Chronic marijuana exposure has multiple adverse effects on the endocrine and reproductive systems, primarily decreased sperm quality. Other possible effects include decreased testosterone and male impotency. Because male infertility and poor semen quality also have been linked to an increased risk of testicular cancer, this further reinforced the researchers' hypothesis that marijuana use may be a risk factor for the disease.

 

Daling first got the idea to explore a possible association between marijuana use and testicular cancer about eight years ago, when she attended a talk by a physician at the University of Washington who presented findings that only two organs, the brain and the testes, had receptors for tetrahydrocannabinol, or THC, the main psychoactive component of marijuana. Since then, a number of other sites have been found to contain THC receptors, including the heart, uterus, spleen and immune-system cells.

 

The male reproductive system also naturally produces a cannabinoid-like chemical that is thought to have a protective effect against cancer. The authors speculate that marijuana use may disrupt this anti-tumor effect, which could be another explanation for the possible link between marijuana and increased risk of testicular cancer.

 

For the population-based, case-control study, Daling, Schwartz and colleagues interviewed 369 Seattle-Puget Sound-area men, ages 18 to 44, who had been diagnosed with testicular cancer about their history of marijuana use. For comparison purposes they also assessed marijuana use among 979 randomly selected age- and geography-matched healthy controls. (More than 90 percent of the cases and 80 percent of the controls in the study were Hispanic or non-Hispanic white men, due to the fact that testicular cancer is very rare in African-Americans, and because the Seattle-Puget Sound region has a relatively small African-American population.)

 

Study participants were also asked about other habits that may be correlated with marijuana use, including smoking and alcohol consumption.
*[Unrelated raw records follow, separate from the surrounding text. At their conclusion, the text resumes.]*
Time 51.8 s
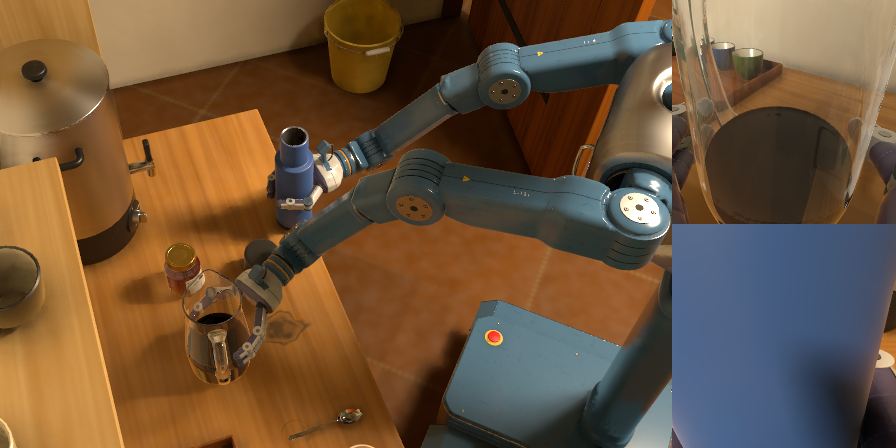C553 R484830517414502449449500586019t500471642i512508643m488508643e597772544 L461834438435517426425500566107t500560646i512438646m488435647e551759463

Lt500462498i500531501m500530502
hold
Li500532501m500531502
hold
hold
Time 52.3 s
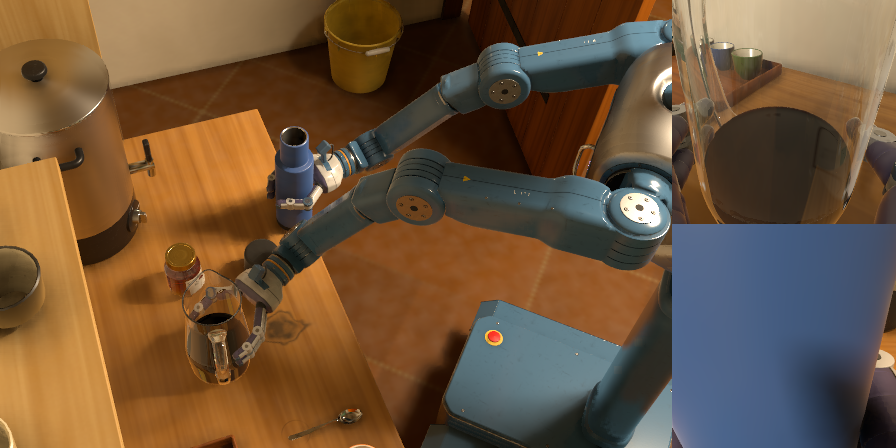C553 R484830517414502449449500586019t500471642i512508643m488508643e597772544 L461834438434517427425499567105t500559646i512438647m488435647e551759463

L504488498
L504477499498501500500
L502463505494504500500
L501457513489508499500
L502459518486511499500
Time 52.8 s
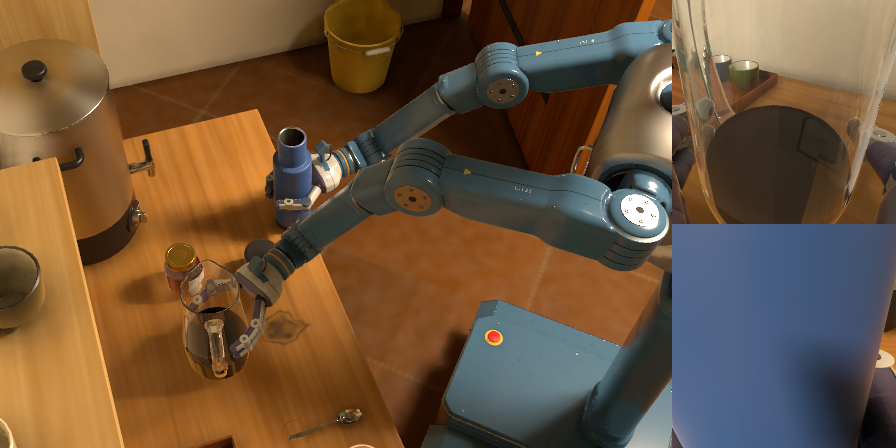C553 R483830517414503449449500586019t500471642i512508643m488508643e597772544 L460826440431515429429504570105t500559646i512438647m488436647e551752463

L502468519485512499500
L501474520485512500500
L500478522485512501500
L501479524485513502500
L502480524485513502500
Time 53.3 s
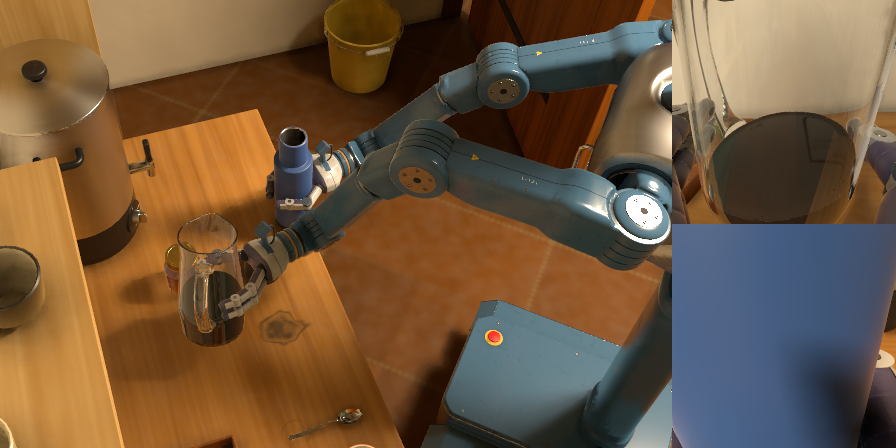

Even after statistically controlling for these lifestyle factors, as well as other risk factors, such as first-degree family history of testicular cancer and a history of undescended testes, marijuana use emerged as a significant, independent risk factor for testicular cancer.

 

The researchers emphasize that their results are not definitive, but rather open a door to more research questions.

 

"Our study is the first inkling that marijuana use may be associated with testicular cancer, and we still have a lot of unanswered questions," Schwartz said, such as why marijuana appears to be associated with only one type of testicular cancer. "We need to conduct additional research to see whether the association can be observed in other populations, and whether measurement of molecular markers connected to the pathways through which marijuana could influence testicular cancer development helps clarify any association that exists," he said.

 

In future studies the researchers plan to measure the expression of cannabinoid receptors in both seminomatous and nonseminomatous tumor tissue from the cases in the study, and to see whether variation in the genes for the receptors and other molecules involved in cannabinoid signaling influences the risk of testicular cancer.

 

In the meantime, Schwartz said, "What young men should know is that first, we know very little about the long-term health consequences of marijuana smoking, especially heavy marijuana smoking; and second, our study provides some evidence that testicular cancer could be one adverse consequence," he said. "So, in the absence of more certain information, a decision to smoke marijuana recreationally means that one is taking a chance on one's future health."

 

The National Cancer Institute, the National Institute on Drug Abuse and funds from the Hutchinson Center supported this research, which also involved researchers from the University of Washington, Vanderbilt University and Cincinnati Children's Research Foundation.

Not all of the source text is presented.